Telemetry and runtime metrics in Admin/Ops are measured from persisted database state:

  • events24h / batches24h: aggregated from telemetry_ingest_batches.
  • pendingOutbox / failedOutbox: aggregated from outbox_events by status.
  • Worker runtime health: heartbeat recency and status in worker_runtime_status.
  • Ops failure buckets: failed rows from outbox_events, background_jobs, and workflow_executions.
  • Console/Portal KPIs (tickets, alerts, invoices): computed from PSA resource records.
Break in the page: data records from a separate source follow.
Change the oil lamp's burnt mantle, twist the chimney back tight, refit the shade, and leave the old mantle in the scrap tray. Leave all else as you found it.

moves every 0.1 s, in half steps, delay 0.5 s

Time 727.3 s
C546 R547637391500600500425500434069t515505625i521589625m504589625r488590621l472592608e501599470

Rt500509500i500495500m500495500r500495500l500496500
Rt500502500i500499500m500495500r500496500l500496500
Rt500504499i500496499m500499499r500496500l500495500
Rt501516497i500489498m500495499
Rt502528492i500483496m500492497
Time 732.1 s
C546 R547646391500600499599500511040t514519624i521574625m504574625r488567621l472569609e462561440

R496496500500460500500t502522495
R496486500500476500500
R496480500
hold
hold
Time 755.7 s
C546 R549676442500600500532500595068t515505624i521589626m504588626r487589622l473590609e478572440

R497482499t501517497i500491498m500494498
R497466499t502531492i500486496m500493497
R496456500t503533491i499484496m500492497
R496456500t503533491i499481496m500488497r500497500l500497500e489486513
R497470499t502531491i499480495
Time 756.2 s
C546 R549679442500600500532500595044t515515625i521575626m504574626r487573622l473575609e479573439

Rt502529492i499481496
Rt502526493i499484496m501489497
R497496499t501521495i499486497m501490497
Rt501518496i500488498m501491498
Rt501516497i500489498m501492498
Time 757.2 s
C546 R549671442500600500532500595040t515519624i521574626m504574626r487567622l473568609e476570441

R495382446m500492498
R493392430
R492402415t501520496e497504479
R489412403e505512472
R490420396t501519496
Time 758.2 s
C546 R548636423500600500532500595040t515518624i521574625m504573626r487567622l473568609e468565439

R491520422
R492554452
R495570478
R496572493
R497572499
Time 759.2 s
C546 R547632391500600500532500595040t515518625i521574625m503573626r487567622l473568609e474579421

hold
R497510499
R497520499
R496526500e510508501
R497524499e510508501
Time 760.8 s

How a system hooks into Anchor

  1. In Admin Settings, rotate edge enrollment token for the target workspace.
  2. Install/configure endpoint agent with:
    • API base URL
    • workspace ID
    • rotated enrollment token
  3. Agent pulls GET /api/v1/edge-agent/policy and starts collection loops.
  4. Agent posts batches to POST /api/v1/events/ingest with idempotency keys.
  5. Verify ingest and routing in UI:
    • Admin Settings -> Telemetry Enrollment stats
    • Ops -> Failed Outbox/Jobs and runtime health

Control-center telemetry integration

  • Gateway telemetry client uses @egintegrations/telemetry.
  • Required env vars:
    • ENGINE_ID
    • ENGINE_SKU
    • EGI_CONTROL_CENTER_URL
    • EGI_TELEMETRY_TOKEN (optional if control center allows anonymous writes)
    • EGI_TELEMETRY_ENABLED
  • Runtime health compatibility endpoint:
    • GET /.well-known/engine-status

Production note:

  • Staging/production enforce explicit control-center URLs and reject status-mock endpoints.
  • Staging/production require EGI_CONTROL_CENTER_URL to use https://.
  • Run Argo prune sync after disabling statusMock so stale mock resources are removed.

Local/dev note:

  • apps/status-mock remains available for local telemetry/status contract tests.